The dilemma of
shrinking schools
In rural Pennsylvania, school districts are shedding students. Could consolidation save them?
July 11, 2017
Valerie Brooks remembers a time when Greene County was thriving and teens had plenty to do not far from home.
In her native Waynesburg, the youth once had their choice of places to go for food or enjoy an evening with friends. There was an arcade, pizza shops and a bowling alley. Many of those hangouts have disappeared.
“It’s sad. Everything’s gone. It’s not charming anymore,” said Brooks, 51, a mother of three who has watched people abandon her rural neighborhood during the last decade for more populated areas — like Pittsburgh or Morgantown — in search of jobs.
Public schools across Greene County have felt the blow from a loss of students. In the last 12 years, enrollment in publicly funded schools in Greene County has dropped by more than 1,000 students, from 6,076 in 2004-05 to 4,977 in 2015-16, according to the Pennsylvania Department of Education [PDE] data.
Greene County’s public schools are not alone; many other districts in the state are shedding students from their rolls.
Enrollment in publicly funded schools across Pennsylvania has dropped by more than 96,000 students between 2004-05 and 2015-16, to about 1.7 million, PDE data shows.
There are many contributing factors, including students leaving public schools for charter and private schools, or moving out of the region. Steve Robinson of the Pennsylvania School Boards Association [PSBA] said population decline is a major culprit.
“There’s less people; therefore, there’s less students attending the schools,” he said.
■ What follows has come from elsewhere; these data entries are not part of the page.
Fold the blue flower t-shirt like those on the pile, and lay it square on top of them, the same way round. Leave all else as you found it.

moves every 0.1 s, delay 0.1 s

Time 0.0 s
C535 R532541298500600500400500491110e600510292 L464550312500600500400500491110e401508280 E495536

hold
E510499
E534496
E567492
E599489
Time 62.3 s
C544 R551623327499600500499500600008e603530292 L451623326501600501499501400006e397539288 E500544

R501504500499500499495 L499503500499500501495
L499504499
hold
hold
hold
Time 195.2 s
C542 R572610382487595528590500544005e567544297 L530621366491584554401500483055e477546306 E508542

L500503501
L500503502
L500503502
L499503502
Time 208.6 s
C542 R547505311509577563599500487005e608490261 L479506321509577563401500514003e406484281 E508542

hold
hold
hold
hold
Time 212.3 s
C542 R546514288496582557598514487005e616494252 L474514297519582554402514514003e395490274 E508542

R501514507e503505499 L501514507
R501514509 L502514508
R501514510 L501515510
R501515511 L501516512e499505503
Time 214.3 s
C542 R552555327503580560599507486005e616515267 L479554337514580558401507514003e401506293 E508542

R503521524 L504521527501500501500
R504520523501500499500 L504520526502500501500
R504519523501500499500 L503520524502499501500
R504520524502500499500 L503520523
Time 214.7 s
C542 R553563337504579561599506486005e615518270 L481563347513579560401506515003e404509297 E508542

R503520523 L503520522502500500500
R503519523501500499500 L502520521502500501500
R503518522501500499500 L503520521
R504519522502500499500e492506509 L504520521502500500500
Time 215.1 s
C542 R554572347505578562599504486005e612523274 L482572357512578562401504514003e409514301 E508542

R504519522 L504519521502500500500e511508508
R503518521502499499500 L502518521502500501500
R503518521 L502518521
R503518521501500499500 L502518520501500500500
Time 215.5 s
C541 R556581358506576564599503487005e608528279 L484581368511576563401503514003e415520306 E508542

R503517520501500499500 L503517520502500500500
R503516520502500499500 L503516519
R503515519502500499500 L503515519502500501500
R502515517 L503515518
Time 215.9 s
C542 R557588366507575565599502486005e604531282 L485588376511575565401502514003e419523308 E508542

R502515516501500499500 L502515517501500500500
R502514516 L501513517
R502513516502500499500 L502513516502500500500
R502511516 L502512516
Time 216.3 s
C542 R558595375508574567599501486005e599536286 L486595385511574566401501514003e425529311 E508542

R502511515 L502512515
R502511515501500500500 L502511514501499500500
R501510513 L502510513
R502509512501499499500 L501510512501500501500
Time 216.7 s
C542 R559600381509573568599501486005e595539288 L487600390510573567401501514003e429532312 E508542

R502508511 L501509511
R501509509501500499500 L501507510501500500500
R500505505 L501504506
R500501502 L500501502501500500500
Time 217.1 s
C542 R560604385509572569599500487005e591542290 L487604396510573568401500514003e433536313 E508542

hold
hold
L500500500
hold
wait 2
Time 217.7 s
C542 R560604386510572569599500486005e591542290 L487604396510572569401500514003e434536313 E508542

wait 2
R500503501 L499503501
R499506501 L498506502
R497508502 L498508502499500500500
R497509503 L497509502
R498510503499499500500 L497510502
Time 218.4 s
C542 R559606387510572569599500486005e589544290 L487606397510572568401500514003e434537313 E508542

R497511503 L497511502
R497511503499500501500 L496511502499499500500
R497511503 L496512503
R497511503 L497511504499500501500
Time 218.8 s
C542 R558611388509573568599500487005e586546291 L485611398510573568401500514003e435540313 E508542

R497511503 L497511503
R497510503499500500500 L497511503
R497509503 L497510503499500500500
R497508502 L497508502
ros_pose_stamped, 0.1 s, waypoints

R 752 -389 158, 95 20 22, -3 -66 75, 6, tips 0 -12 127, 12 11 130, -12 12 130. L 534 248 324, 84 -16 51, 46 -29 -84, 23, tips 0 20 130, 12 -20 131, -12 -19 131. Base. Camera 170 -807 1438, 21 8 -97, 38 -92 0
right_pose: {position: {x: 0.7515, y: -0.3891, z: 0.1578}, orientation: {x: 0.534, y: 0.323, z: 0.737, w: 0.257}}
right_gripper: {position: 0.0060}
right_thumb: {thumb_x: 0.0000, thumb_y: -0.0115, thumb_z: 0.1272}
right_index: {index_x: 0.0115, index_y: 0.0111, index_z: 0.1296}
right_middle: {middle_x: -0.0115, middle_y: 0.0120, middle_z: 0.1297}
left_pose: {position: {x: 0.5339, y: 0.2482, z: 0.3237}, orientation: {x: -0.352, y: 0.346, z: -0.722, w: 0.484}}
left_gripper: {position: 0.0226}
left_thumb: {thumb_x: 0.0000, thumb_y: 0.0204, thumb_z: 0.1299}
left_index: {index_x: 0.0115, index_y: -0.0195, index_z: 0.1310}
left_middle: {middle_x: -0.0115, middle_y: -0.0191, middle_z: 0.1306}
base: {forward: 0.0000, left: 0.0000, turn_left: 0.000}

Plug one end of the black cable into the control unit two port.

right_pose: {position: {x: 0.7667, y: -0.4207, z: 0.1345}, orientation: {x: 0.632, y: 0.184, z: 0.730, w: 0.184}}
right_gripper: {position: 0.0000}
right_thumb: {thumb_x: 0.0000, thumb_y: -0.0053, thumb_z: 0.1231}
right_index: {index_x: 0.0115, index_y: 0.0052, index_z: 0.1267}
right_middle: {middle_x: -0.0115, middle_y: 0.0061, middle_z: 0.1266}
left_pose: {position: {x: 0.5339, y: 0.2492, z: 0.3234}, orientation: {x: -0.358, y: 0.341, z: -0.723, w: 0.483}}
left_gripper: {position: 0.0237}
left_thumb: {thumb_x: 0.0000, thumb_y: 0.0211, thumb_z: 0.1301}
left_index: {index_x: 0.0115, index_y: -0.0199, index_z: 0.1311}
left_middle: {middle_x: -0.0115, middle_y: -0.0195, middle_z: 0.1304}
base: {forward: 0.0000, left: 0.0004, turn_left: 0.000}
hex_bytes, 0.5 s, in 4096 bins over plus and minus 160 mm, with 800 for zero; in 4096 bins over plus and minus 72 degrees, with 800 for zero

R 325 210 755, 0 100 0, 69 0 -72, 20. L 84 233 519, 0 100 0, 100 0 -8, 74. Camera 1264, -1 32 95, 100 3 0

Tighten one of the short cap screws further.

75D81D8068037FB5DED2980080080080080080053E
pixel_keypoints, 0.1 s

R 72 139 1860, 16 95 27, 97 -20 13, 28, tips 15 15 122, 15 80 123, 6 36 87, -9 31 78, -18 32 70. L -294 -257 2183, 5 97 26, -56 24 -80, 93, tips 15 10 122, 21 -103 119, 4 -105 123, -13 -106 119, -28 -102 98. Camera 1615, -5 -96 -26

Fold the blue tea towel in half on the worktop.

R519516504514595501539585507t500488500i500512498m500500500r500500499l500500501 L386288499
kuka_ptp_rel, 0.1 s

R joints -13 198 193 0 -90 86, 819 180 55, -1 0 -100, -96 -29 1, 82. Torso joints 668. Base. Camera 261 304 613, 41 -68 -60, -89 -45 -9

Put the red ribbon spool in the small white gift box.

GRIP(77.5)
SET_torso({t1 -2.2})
In PSBA’s “State of Education” report for 2016-17, which surveyed school leaders from across the state, 19 percent of chief school administrators in rural school districts cited declining enrollment as the most difficult challenge they had to manage within the last year, while less than 6 percent of urban and suburban school leaders shared that concern.
The five public school districts in Greene County have adapted by shrinking staff sizes, offering fewer class and consolidating school campuses. They’re also eyeing up ways to share services and bring new opportunities to the area for students when they graduate, be it jobs or education.
Consolidation of districts — at least at the administration level — is a viable option in the near future to save costs and run more efficiently, according to Central Greene School District Superintendent Brian Uplinger. However, not everyone agrees a consolidation of districts would help Greene County’s education system.
Across the state, Robinson said, the most recent voluntary merger between districts he can remember occurred in 2009 when Center Area and Monaca school districts in Beaver County became the Central Valley School District.
Others have discussed it. They often start by talking to their neighbors. Yet, Robinson says there are concerns about the lack of resources, or clear steps, on how to make it happen.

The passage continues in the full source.